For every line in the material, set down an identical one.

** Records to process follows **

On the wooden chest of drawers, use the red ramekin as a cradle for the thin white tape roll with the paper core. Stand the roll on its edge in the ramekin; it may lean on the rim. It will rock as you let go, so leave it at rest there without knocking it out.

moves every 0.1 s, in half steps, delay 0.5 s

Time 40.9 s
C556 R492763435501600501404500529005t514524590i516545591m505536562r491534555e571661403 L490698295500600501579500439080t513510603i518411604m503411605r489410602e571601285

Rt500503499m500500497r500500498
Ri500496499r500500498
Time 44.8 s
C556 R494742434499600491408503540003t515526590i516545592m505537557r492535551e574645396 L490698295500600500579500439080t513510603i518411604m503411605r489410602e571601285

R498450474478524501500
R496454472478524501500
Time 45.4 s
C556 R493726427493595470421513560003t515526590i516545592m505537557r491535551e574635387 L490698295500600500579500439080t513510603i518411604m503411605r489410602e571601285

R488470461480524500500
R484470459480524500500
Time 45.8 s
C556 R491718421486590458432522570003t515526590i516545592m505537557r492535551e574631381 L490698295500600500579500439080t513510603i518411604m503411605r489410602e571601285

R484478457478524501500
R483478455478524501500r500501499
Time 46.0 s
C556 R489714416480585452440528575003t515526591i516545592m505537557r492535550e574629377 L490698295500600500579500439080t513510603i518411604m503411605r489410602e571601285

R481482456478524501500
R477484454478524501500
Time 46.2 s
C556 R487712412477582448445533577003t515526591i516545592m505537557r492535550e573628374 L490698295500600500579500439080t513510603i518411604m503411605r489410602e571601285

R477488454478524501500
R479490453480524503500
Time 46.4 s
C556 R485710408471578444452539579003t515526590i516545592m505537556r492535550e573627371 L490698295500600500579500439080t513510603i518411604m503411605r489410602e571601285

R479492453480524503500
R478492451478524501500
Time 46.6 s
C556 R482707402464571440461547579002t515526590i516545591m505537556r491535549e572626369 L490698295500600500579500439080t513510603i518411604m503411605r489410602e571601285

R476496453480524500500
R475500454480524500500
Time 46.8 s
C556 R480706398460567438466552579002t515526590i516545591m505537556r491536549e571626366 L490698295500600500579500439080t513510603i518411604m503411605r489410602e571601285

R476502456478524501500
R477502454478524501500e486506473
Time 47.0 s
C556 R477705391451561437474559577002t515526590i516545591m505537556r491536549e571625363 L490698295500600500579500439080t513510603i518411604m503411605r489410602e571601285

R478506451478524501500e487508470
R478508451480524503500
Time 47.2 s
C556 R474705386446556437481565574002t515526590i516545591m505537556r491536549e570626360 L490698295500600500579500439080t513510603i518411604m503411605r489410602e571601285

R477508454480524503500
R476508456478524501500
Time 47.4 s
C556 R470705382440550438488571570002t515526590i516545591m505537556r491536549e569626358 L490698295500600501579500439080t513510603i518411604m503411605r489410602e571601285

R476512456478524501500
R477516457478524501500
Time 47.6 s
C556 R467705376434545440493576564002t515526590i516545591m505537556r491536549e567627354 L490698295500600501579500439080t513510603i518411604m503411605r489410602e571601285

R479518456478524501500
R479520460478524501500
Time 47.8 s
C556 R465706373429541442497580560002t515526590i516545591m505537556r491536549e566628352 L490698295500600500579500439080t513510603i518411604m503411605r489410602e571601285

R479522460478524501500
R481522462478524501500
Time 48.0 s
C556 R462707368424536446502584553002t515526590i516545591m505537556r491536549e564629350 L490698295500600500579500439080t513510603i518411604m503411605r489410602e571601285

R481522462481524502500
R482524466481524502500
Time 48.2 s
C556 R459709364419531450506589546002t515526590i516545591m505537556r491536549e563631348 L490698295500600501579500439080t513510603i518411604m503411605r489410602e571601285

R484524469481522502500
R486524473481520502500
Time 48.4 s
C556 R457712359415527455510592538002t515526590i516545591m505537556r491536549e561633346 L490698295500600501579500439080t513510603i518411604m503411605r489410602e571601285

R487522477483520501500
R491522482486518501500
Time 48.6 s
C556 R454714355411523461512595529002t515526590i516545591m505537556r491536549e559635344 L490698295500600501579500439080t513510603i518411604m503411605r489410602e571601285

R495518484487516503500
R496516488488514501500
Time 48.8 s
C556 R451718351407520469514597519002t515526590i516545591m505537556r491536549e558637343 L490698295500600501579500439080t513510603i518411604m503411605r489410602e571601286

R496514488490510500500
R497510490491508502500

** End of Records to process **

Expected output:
On the wooden chest of drawers, use the red ramekin as a cradle for the thin white tape roll with the paper core. Stand the roll on its edge in the ramekin; it may lean on the rim. It will rock as you let go, so leave it at rest there without knocking it out.

moves every 0.1 s, in half steps, delay 0.5 s

Time 40.9 s
C556 R492763435501600501404500529005t514524590i516545591m505536562r491534555e571661403 L490698295500600501579500439080t513510603i518411604m503411605r489410602e571601285

Rt500503499m500500497r500500498
Ri500496499r500500498
Time 44.8 s
C556 R494742434499600491408503540003t515526590i516545592m505537557r492535551e574645396 L490698295500600500579500439080t513510603i518411604m503411605r489410602e571601285

R498450474478524501500
R496454472478524501500
Time 45.4 s
C556 R493726427493595470421513560003t515526590i516545592m505537557r491535551e574635387 L490698295500600500579500439080t513510603i518411604m503411605r489410602e571601285

R488470461480524500500
R484470459480524500500
Time 45.8 s
C556 R491718421486590458432522570003t515526590i516545592m505537557r492535551e574631381 L490698295500600500579500439080t513510603i518411604m503411605r489410602e571601285

R484478457478524501500
R483478455478524501500r500501499
Time 46.0 s
C556 R489714416480585452440528575003t515526591i516545592m505537557r492535550e574629377 L490698295500600500579500439080t513510603i518411604m503411605r489410602e571601285

R481482456478524501500
R477484454478524501500
Time 46.2 s
C556 R487712412477582448445533577003t515526591i516545592m505537557r492535550e573628374 L490698295500600500579500439080t513510603i518411604m503411605r489410602e571601285

R477488454478524501500
R479490453480524503500
Time 46.4 s
C556 R485710408471578444452539579003t515526590i516545592m505537556r492535550e573627371 L490698295500600500579500439080t513510603i518411604m503411605r489410602e571601285

R479492453480524503500
R478492451478524501500
Time 46.6 s
C556 R482707402464571440461547579002t515526590i516545591m505537556r491535549e572626369 L490698295500600500579500439080t513510603i518411604m503411605r489410602e571601285

R476496453480524500500
R475500454480524500500
Time 46.8 s
C556 R480706398460567438466552579002t515526590i516545591m505537556r491536549e571626366 L490698295500600500579500439080t513510603i518411604m503411605r489410602e571601285

R476502456478524501500
R477502454478524501500e486506473
Time 47.0 s
C556 R477705391451561437474559577002t515526590i516545591m505537556r491536549e571625363 L490698295500600500579500439080t513510603i518411604m503411605r489410602e571601285

R478506451478524501500e487508470
R478508451480524503500
Time 47.2 s
C556 R474705386446556437481565574002t515526590i516545591m505537556r491536549e570626360 L490698295500600500579500439080t513510603i518411604m503411605r489410602e571601285

R477508454480524503500
R476508456478524501500
Time 47.4 s
C556 R470705382440550438488571570002t515526590i516545591m505537556r491536549e569626358 L490698295500600501579500439080t513510603i518411604m503411605r489410602e571601285

R476512456478524501500
R477516457478524501500
Time 47.6 s
C556 R467705376434545440493576564002t515526590i516545591m505537556r491536549e567627354 L490698295500600501579500439080t513510603i518411604m503411605r489410602e571601285

R479518456478524501500
R479520460478524501500
Time 47.8 s
C556 R465706373429541442497580560002t515526590i516545591m505537556r491536549e566628352 L490698295500600500579500439080t513510603i518411604m503411605r489410602e571601285

R479522460478524501500
R481522462478524501500
Time 48.0 s
C556 R462707368424536446502584553002t515526590i516545591m505537556r491536549e564629350 L490698295500600500579500439080t513510603i518411604m503411605r489410602e571601285

R481522462481524502500
R482524466481524502500
Time 48.2 s
C556 R459709364419531450506589546002t515526590i516545591m505537556r491536549e563631348 L490698295500600501579500439080t513510603i518411604m503411605r489410602e571601285

R484524469481522502500
R486524473481520502500
Time 48.4 s
C556 R457712359415527455510592538002t515526590i516545591m505537556r491536549e561633346 L490698295500600501579500439080t513510603i518411604m503411605r489410602e571601285

R487522477483520501500
R491522482486518501500
Time 48.6 s
C556 R454714355411523461512595529002t515526590i516545591m505537556r491536549e559635344 L490698295500600501579500439080t513510603i518411604m503411605r489410602e571601285

R495518484487516503500
R496516488488514501500
Time 48.8 s
C556 R451718351407520469514597519002t515526590i516545591m505537556r491536549e558637343 L490698295500600501579500439080t513510603i518411604m503411605r489410602e571601286

R496514488490510500500
R497510490491508502500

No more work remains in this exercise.